Jeudi soir, des dizaines de milliers d'Iraniens ont envahi les rues de Téhéran après l'appel lancé par le prince héritier en exil Reza Pahlavi, à des manifestations de masse, ont déclaré des témoins.

L'accès à Internet et les lignes téléphoniques en Iran ont été coupés peu après le début des manifestations.

La société Internet Cloudflare et l'organisation de défense des droits numériques NetBlocks ont signalé la coupure, l'attribuant toutes deux à une ingérence du gouvernement iranien.

Les tentatives d'appels depuis Dubaï vers l'Iran n'ont pas abouti, que ce soit sur les lignes fixes ou les téléphones portables. Par le passé, de telles pannes ont été suivies d'une répression intense du gouvernement.

Il s'agit d'une nouvelle escalade dans le mouvement de protestation, initialement déclenché par la situation économique difficile en Iran, et qui s'est étendu à des revendications contre la République islamique.

Cette manifestation constitue le premier test de l'influence de Reza Pahlavi, 65 ans, sur l'opinion publique iranienne. Son père, gravement malade, avait fui l'Iran juste avant la révolution islamique de 1979.

Des manifestants défilent sur un pont à Téhéran, le 29 décembre 2025.
Des manifestants défilent sur un pont à Téhéran, le 29 décembre 2025. AP Photo

Le prince héritier avait appelé à manifester jeudi et vendredi à 20 heures, heure locale. Lorsque l'heure est arrivée, les quartiers de Téhéran ont éclaté en chants, selon des témoins.

Parmi les slogans entendus : "Mort au dictateur !" et "Mort à la République islamique !". D'autres manifestaient leur soutien au chah en criant : "C'est la dernière bataille ! Pahlavi reviendra !". Des milliers de personnes étaient visibles dans les rues.

"Grande nation iranienne, les yeux du monde entier sont rivés sur vous. Descendez dans la rue et, unis, faites entendre vos revendications", a écrit sur X Reza Pahlavi.

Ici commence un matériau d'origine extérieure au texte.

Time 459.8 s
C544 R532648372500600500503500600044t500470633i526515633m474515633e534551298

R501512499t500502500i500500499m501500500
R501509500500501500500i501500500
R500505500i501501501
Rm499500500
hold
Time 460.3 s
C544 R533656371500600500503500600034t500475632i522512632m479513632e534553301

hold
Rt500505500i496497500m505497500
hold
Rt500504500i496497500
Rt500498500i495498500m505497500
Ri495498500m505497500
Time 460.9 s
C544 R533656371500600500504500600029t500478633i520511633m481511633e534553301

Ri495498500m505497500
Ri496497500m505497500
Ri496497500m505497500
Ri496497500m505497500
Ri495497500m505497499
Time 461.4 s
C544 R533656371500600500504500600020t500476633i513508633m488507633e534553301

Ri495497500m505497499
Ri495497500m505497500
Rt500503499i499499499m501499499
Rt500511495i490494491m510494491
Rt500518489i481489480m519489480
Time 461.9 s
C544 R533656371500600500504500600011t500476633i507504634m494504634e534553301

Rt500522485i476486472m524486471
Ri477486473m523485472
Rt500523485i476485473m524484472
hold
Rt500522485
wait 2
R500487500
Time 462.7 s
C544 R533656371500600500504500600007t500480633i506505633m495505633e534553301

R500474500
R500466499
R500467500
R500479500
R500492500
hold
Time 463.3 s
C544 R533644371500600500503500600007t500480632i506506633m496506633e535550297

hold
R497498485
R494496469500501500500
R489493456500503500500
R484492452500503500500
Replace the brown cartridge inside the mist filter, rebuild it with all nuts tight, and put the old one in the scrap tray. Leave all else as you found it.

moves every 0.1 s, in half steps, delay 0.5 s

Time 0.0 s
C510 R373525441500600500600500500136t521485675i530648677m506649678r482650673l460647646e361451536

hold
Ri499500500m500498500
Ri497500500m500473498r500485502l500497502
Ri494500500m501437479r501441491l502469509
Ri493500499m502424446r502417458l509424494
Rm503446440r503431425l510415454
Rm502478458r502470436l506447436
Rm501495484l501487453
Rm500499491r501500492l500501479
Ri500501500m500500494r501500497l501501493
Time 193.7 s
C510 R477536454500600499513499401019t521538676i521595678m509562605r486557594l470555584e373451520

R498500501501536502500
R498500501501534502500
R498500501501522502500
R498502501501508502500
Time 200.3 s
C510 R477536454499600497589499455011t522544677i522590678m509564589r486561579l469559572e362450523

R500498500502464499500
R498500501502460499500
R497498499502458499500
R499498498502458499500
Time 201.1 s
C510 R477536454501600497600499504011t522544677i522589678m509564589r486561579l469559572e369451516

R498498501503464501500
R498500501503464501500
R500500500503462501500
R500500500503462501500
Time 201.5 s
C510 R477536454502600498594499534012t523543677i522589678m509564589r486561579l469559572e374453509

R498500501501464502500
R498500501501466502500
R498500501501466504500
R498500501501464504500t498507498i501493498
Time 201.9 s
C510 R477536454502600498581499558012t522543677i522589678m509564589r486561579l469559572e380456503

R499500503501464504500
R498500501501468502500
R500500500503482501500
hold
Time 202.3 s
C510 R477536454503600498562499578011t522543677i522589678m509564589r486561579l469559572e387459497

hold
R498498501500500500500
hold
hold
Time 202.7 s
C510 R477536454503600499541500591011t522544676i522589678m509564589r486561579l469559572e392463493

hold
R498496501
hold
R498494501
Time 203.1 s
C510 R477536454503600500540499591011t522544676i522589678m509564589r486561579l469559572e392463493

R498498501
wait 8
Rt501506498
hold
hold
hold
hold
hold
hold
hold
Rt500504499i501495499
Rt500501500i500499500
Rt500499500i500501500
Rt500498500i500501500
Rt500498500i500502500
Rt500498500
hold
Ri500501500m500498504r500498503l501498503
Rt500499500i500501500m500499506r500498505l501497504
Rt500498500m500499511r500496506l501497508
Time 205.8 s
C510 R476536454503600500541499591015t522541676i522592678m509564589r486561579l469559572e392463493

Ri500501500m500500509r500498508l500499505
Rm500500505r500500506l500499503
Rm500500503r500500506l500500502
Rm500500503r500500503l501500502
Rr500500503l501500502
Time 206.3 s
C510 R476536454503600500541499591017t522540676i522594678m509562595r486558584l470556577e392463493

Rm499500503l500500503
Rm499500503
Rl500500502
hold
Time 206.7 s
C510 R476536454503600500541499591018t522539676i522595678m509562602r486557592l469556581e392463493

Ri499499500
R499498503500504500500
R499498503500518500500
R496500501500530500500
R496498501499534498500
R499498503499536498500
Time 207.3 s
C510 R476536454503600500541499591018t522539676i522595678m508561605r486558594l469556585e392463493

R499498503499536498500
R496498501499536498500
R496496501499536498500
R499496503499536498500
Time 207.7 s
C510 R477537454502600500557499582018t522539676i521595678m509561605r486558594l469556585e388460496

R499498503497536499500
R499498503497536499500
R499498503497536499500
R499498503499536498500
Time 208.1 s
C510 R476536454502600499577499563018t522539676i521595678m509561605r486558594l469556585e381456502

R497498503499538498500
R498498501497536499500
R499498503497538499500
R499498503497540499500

"J'avertis la République islamique, son dirigeant et les Gardiens de la révolution : le monde et le président Donald Trump vous observent de près. La répression du peuple ne restera pas sans réponse", a-t-il ajouté.

Les manifestations ont donné lieu à des cris de soutien au chah, un acte qui aurait pu être puni de mort par le passé, mais qui illustre aujourd’hui la colère qui alimente le mouvement.

Jeudi, les manifestations, qui avaient éclaté mercredi dans les villes et villages à travers l’Iran, se sont poursuivies. De nombreux marchés et bazars ont fermé leurs portes en signe de soutien aux manifestants.

À ce jour, les violences liées aux manifestations ont fait au moins un quarantaine de morts et plus de 2 260 personnes ont été arrêtées, selon l'agence américaine Human Rights Activists News Agency (HRANA).

L'ONG Iran Human Rights, basée en Norvège, affirme que 45 manifestants, dont 8 enfants, ont été tués par les forces de sécurité iraniennes depuis le début des manifestations fin décembre.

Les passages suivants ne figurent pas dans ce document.